В каждом городе найдется магазинчик, рассчитанный на филателистов. Ну а более точные адреса найдем, когда выяснится ваш маршрут. Они есть и в каталогах, и в специальных журналах. Время терпит.
- Почему это оно терпит? Или у вас его слишком много? - послышался позади грудной женский голос.
К столу подходила девушка с оттенком явно не русской, скорее цыганской прелести в худощавом лице, с коротко подстриженными волосами и большими гранатовыми серьгами в ушах.
- Что-то вас слишком много, мальчики, - сказала она, протискиваясь между стульями.
Челидзе встал.
- Самое главное, я здесь, Лялечка. И давно жду.
Чачин тоже встал, пропуская девушку на место рядом с Челидзе. На своих очень высоких каблуках она была ниже его всего на несколько сантиметров, а он измерялся ста восьмьюдесятью с гаком.
- Познакомьтесь, - сказал Челидзе, - Лялечка. Она же Оля. Фамилия несущественна, место работы тоже несущественно, а существенны только ее внешность и острый язык, с которым вы сейчас познакомитесь.
- А что у вас существенно? - отпарировала она. - Жорку я знаю: он немногого стоит. А вы кто? Верховенский. Что-то из Достоевского?
- Я только однофамилец его героя, синьора. Скромный однофамилец.
- Инженер, наверно?
- Угадали.
- А я маляр, - сказал Находкин. Он был художником-плакатистом в одном из больших московских кинотеатров.
- Ну, это уже интереснее. Когда-нибудь я приглашу вас побелить потолок у меня на кухне. А вы что молчите? - обернулась она к Чачину.
- Вы не спрашиваете.
- А если спрошу?
- Разве это существенно, Лялечка? Кто есть кто. Здесь собрались рыцари одной страсти, поклонники одной богини, которой на Олимпе не было.

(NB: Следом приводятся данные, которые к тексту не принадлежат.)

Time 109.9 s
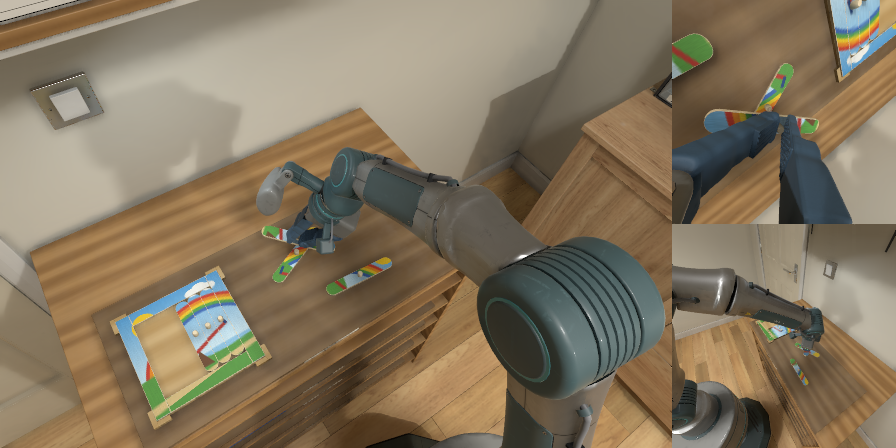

- Это почтовой марки, что ли? Тоже мне богиня! Неужели нет на свете ничего интереснее?
- Многое есть, Лялечка. Например, девушки. Утренние рассветы на университетской набережной, когда любимая рядом. Томление чувств. Трепет желаний. Хочется, хочется голубых лугов. Хочется, хочется стать быстрей постарше. Рано или поздно приходит к нам любовь, но лучше все-таки, если бы пораньше.
- Пошловато. Ваше?
- Нет, это я позаимствовал из популярной песни.
- А поп-музыку любите?
- Не очень. Я любитель старомодной классики.

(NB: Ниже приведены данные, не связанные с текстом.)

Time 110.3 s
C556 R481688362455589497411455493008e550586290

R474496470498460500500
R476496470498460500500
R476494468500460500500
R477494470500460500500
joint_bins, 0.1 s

- Тогда мы вас перевоспитаем, - оживилась Лялечка. - Правда, Жора, его стоит перевоспитать?
- Отчего же нет? Попробуем.
- Ну а теперь начнем треп, мальчики, - резюмировала Ляля, явно считая молчание Челидзе знаком согласия с чачинским перевоспитанием. - Просто треп. За жизнь. Начали.
И все начали. За жизнь так за жизнь. Ни о марках, ни о "закрытых компашках", ни о музыкальной старомодности Чачина. Никто его ни о чем не спрашивал, и он никого ни о чем не спрашивал. Просто смеялся, острил, читал Евтушенко и Ахмадулину, с удовольствием внимал комплиментам Ляли по адресу его голубых джинсов со звездно-полосатой нашлепкой на кармане, хохотал над анекдотами Находкина и даже с Жорой в общении был уже на "ты".

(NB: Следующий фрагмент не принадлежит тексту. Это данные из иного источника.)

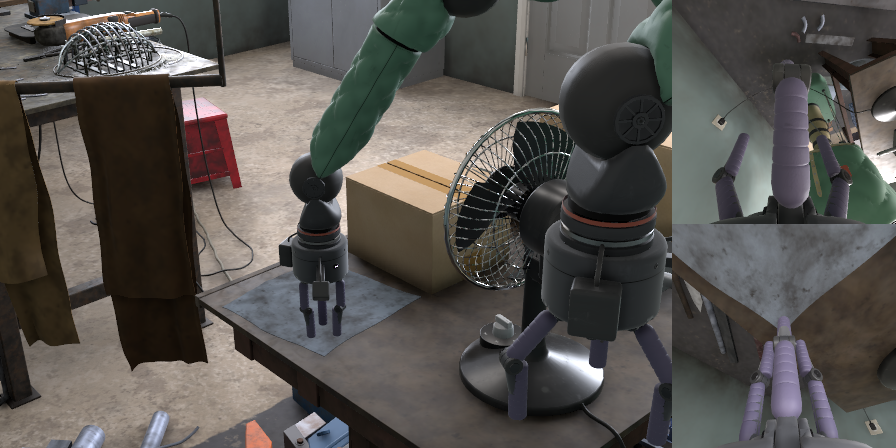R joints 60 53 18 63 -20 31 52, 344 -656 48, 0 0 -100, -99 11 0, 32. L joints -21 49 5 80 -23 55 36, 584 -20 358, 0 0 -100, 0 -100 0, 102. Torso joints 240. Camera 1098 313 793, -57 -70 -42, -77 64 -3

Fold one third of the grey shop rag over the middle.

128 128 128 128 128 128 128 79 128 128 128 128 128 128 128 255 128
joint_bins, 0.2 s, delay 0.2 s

А в душе его пела сказочная жар-птица удачи. Голоса ее за столом в пивном баре никто не слышал, но он непременно достигнет полковника Соболева, потому что удачу эту полковник предвидел и запрограммировал, выбрав именно Чачина для такого задания. В том, что есть все-таки великий бог телепатии, старший лейтенант уже не сомневался.
13
Великий бог телепатии, однако, на этот раз промолчал. Об удаче Чачина я узнал от него самого вечером на квартире у Саши Жирмундского. Мы слушали внимательно, не перебивая, а старший лейтенант все рассказывал и рассказывал - оживленно, несбивчиво, даже с какой-то подчеркнутой красочностью. Я замечаю иногда, как Жирмундский настораживается: видимо, о чем-то хочет переспросить, но сдерживается, позволяя Чачину без помехи закончить повествование.